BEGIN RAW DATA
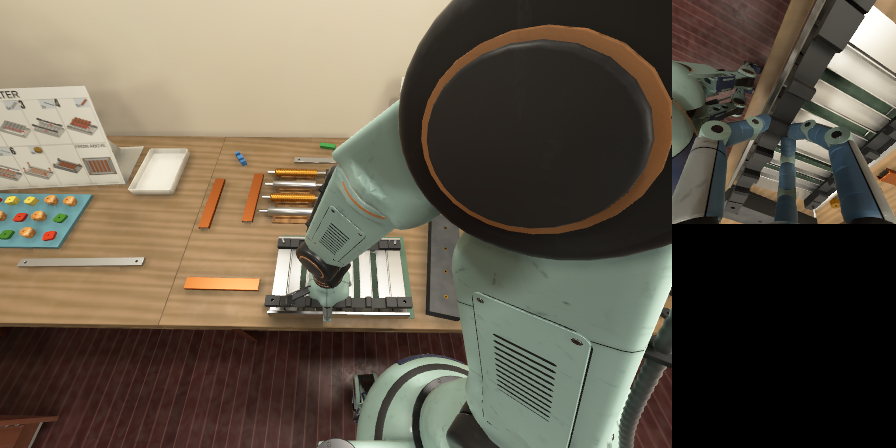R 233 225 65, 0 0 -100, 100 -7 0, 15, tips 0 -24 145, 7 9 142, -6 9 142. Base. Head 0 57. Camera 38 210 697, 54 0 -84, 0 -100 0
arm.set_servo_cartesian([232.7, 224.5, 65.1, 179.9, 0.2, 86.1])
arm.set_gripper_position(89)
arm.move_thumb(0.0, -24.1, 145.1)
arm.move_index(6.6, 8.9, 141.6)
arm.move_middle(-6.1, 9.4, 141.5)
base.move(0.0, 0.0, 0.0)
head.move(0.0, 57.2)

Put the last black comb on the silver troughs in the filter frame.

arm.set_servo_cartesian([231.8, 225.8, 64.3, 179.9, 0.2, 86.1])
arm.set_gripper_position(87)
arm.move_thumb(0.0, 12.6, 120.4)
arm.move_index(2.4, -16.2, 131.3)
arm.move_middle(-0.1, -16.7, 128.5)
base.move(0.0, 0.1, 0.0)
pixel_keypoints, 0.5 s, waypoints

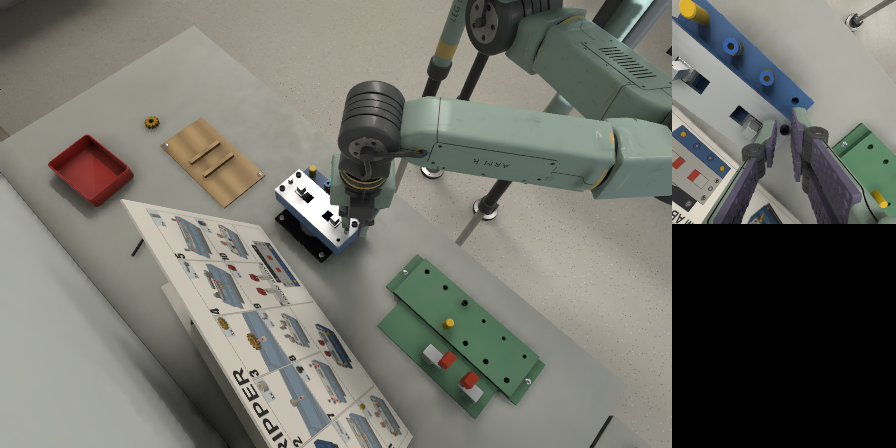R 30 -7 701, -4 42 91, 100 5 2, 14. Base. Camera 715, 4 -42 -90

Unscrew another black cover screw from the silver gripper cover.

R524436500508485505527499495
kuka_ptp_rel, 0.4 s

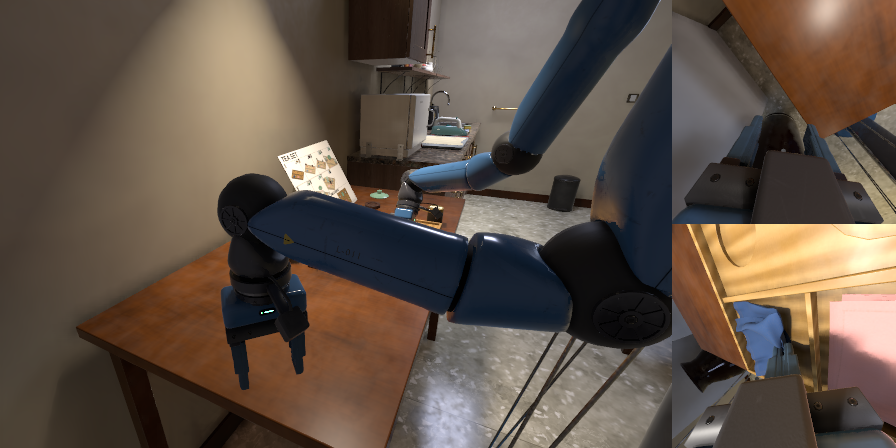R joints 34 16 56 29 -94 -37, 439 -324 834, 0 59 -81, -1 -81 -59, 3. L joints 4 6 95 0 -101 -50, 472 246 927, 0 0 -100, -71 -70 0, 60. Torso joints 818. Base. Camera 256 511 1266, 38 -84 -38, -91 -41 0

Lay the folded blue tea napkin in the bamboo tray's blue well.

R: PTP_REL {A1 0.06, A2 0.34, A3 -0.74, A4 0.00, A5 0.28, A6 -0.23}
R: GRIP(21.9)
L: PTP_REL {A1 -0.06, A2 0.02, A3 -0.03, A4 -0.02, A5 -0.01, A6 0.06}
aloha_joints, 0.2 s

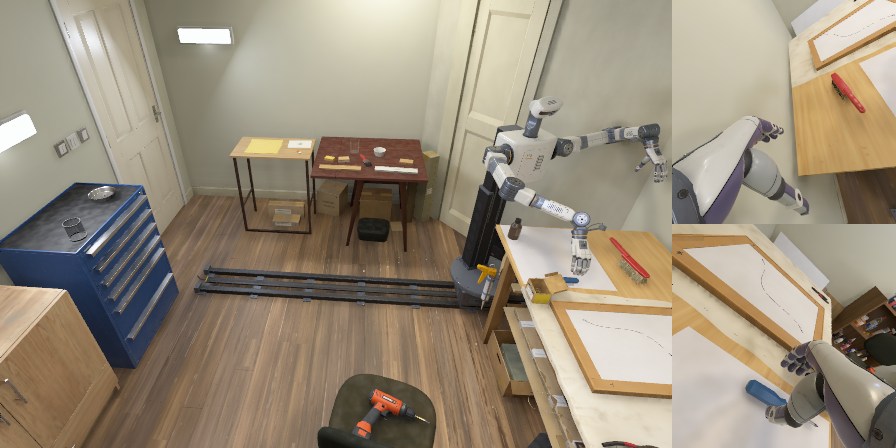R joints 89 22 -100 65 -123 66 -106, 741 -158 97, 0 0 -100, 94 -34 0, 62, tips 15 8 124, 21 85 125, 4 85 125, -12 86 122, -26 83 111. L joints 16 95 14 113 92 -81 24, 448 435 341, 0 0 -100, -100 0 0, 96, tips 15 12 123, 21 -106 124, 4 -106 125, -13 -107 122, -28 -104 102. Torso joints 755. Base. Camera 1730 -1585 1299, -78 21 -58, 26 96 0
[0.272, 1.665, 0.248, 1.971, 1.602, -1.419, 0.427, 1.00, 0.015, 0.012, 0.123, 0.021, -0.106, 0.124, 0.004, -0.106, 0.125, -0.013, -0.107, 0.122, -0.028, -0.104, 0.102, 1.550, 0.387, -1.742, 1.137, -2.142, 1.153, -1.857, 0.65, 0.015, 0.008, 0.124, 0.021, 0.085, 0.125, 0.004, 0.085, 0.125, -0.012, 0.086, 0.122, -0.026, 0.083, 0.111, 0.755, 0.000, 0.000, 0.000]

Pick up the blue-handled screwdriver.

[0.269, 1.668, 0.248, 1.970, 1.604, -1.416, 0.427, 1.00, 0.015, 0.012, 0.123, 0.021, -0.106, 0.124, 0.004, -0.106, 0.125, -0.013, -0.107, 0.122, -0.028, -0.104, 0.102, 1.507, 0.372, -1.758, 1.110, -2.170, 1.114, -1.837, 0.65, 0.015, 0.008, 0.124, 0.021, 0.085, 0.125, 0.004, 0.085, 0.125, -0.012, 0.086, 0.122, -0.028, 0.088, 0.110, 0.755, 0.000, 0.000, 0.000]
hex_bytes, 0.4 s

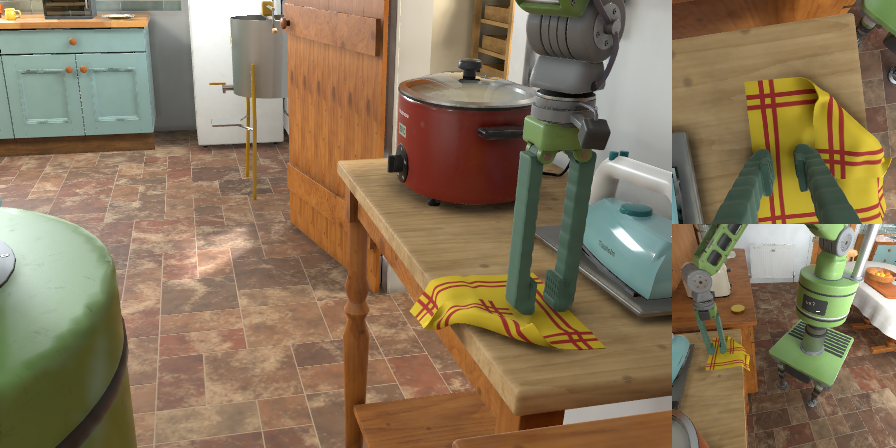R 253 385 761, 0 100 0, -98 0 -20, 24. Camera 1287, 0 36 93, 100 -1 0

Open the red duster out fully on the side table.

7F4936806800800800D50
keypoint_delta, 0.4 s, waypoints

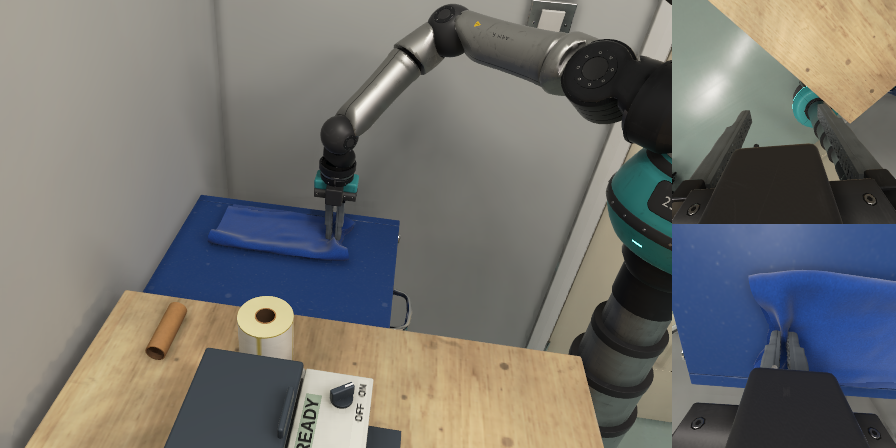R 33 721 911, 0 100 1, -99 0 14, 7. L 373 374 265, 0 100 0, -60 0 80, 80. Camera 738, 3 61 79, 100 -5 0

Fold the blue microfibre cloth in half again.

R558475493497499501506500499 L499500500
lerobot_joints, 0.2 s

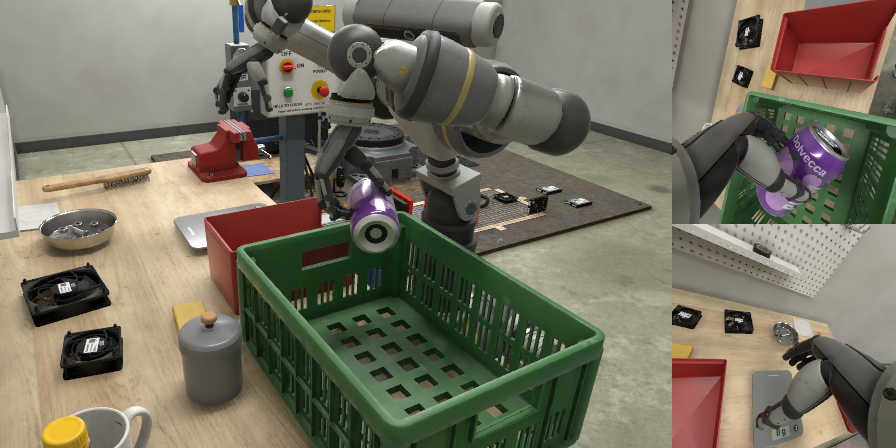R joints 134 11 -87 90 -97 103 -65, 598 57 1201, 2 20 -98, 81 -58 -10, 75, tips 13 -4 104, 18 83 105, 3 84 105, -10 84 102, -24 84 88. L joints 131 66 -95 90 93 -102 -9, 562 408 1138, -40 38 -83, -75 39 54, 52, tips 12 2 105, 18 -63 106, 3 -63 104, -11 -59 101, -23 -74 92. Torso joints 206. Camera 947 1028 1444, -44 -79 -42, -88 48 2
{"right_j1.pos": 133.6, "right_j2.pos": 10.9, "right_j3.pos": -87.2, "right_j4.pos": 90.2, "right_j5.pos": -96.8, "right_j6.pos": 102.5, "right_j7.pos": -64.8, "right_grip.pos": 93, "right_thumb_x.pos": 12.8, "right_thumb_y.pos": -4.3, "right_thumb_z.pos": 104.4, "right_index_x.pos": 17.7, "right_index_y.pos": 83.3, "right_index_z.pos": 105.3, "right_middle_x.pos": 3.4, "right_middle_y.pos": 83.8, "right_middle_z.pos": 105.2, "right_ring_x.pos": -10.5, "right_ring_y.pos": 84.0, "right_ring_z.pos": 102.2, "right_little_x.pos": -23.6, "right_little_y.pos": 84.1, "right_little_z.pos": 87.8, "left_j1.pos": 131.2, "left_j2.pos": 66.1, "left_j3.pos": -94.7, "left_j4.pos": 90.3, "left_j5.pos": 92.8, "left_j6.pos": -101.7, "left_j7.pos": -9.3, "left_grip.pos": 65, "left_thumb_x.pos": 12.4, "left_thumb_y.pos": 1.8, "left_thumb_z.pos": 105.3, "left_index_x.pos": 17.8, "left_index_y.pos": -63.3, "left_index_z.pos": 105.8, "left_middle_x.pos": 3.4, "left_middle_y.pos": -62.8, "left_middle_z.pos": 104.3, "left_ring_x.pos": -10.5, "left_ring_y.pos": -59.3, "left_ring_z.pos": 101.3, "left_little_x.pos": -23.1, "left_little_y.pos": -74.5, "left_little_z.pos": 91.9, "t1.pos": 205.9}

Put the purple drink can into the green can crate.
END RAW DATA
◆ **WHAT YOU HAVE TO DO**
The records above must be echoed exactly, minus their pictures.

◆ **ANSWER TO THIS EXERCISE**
R 233 225 65, 0 0 -100, 100 -7 0, 15, tips 0 -24 145, 7 9 142, -6 9 142. Base. Head 0 57. Camera 38 210 697, 54 0 -84, 0 -100 0
arm.set_servo_cartesian([232.7, 224.5, 65.1, 179.9, 0.2, 86.1])
arm.set_gripper_position(89)
arm.move_thumb(0.0, -24.1, 145.1)
arm.move_index(6.6, 8.9, 141.6)
arm.move_middle(-6.1, 9.4, 141.5)
base.move(0.0, 0.0, 0.0)
head.move(0.0, 57.2)

Put the last black comb on the silver troughs in the filter frame.

arm.set_servo_cartesian([231.8, 225.8, 64.3, 179.9, 0.2, 86.1])
arm.set_gripper_position(87)
arm.move_thumb(0.0, 12.6, 120.4)
arm.move_index(2.4, -16.2, 131.3)
arm.move_middle(-0.1, -16.7, 128.5)
base.move(0.0, 0.1, 0.0)
pixel_keypoints, 0.5 s, waypoints

R 30 -7 701, -4 42 91, 100 5 2, 14. Base. Camera 715, 4 -42 -90

Unscrew another black cover screw from the silver gripper cover.

R524436500508485505527499495
kuka_ptp_rel, 0.4 s

R joints 34 16 56 29 -94 -37, 439 -324 834, 0 59 -81, -1 -81 -59, 3. L joints 4 6 95 0 -101 -50, 472 246 927, 0 0 -100, -71 -70 0, 60. Torso joints 818. Base. Camera 256 511 1266, 38 -84 -38, -91 -41 0

Lay the folded blue tea napkin in the bamboo tray's blue well.

R: PTP_REL {A1 0.06, A2 0.34, A3 -0.74, A4 0.00, A5 0.28, A6 -0.23}
R: GRIP(21.9)
L: PTP_REL {A1 -0.06, A2 0.02, A3 -0.03, A4 -0.02, A5 -0.01, A6 0.06}
aloha_joints, 0.2 s

R joints 89 22 -100 65 -123 66 -106, 741 -158 97, 0 0 -100, 94 -34 0, 62, tips 15 8 124, 21 85 125, 4 85 125, -12 86 122, -26 83 111. L joints 16 95 14 113 92 -81 24, 448 435 341, 0 0 -100, -100 0 0, 96, tips 15 12 123, 21 -106 124, 4 -106 125, -13 -107 122, -28 -104 102. Torso joints 755. Base. Camera 1730 -1585 1299, -78 21 -58, 26 96 0
[0.272, 1.665, 0.248, 1.971, 1.602, -1.419, 0.427, 1.00, 0.015, 0.012, 0.123, 0.021, -0.106, 0.124, 0.004, -0.106, 0.125, -0.013, -0.107, 0.122, -0.028, -0.104, 0.102, 1.550, 0.387, -1.742, 1.137, -2.142, 1.153, -1.857, 0.65, 0.015, 0.008, 0.124, 0.021, 0.085, 0.125, 0.004, 0.085, 0.125, -0.012, 0.086, 0.122, -0.026, 0.083, 0.111, 0.755, 0.000, 0.000, 0.000]

Pick up the blue-handled screwdriver.

[0.269, 1.668, 0.248, 1.970, 1.604, -1.416, 0.427, 1.00, 0.015, 0.012, 0.123, 0.021, -0.106, 0.124, 0.004, -0.106, 0.125, -0.013, -0.107, 0.122, -0.028, -0.104, 0.102, 1.507, 0.372, -1.758, 1.110, -2.170, 1.114, -1.837, 0.65, 0.015, 0.008, 0.124, 0.021, 0.085, 0.125, 0.004, 0.085, 0.125, -0.012, 0.086, 0.122, -0.028, 0.088, 0.110, 0.755, 0.000, 0.000, 0.000]
hex_bytes, 0.4 s

R 253 385 761, 0 100 0, -98 0 -20, 24. Camera 1287, 0 36 93, 100 -1 0

Open the red duster out fully on the side table.

7F4936806800800800D50
keypoint_delta, 0.4 s, waypoints

R 33 721 911, 0 100 1, -99 0 14, 7. L 373 374 265, 0 100 0, -60 0 80, 80. Camera 738, 3 61 79, 100 -5 0

Fold the blue microfibre cloth in half again.

R558475493497499501506500499 L499500500
lerobot_joints, 0.2 s

R joints 134 11 -87 90 -97 103 -65, 598 57 1201, 2 20 -98, 81 -58 -10, 75, tips 13 -4 104, 18 83 105, 3 84 105, -10 84 102, -24 84 88. L joints 131 66 -95 90 93 -102 -9, 562 408 1138, -40 38 -83, -75 39 54, 52, tips 12 2 105, 18 -63 106, 3 -63 104, -11 -59 101, -23 -74 92. Torso joints 206. Camera 947 1028 1444, -44 -79 -42, -88 48 2
{"right_j1.pos": 133.6, "right_j2.pos": 10.9, "right_j3.pos": -87.2, "right_j4.pos": 90.2, "right_j5.pos": -96.8, "right_j6.pos": 102.5, "right_j7.pos": -64.8, "right_grip.pos": 93, "right_thumb_x.pos": 12.8, "right_thumb_y.pos": -4.3, "right_thumb_z.pos": 104.4, "right_index_x.pos": 17.7, "right_index_y.pos": 83.3, "right_index_z.pos": 105.3, "right_middle_x.pos": 3.4, "right_middle_y.pos": 83.8, "right_middle_z.pos": 105.2, "right_ring_x.pos": -10.5, "right_ring_y.pos": 84.0, "right_ring_z.pos": 102.2, "right_little_x.pos": -23.6, "right_little_y.pos": 84.1, "right_little_z.pos": 87.8, "left_j1.pos": 131.2, "left_j2.pos": 66.1, "left_j3.pos": -94.7, "left_j4.pos": 90.3, "left_j5.pos": 92.8, "left_j6.pos": -101.7, "left_j7.pos": -9.3, "left_grip.pos": 65, "left_thumb_x.pos": 12.4, "left_thumb_y.pos": 1.8, "left_thumb_z.pos": 105.3, "left_index_x.pos": 17.8, "left_index_y.pos": -63.3, "left_index_z.pos": 105.8, "left_middle_x.pos": 3.4, "left_middle_y.pos": -62.8, "left_middle_z.pos": 104.3, "left_ring_x.pos": -10.5, "left_ring_y.pos": -59.3, "left_ring_z.pos": 101.3, "left_little_x.pos": -23.1, "left_little_y.pos": -74.5, "left_little_z.pos": 91.9, "t1.pos": 205.9}

Put the purple drink can into the green can crate.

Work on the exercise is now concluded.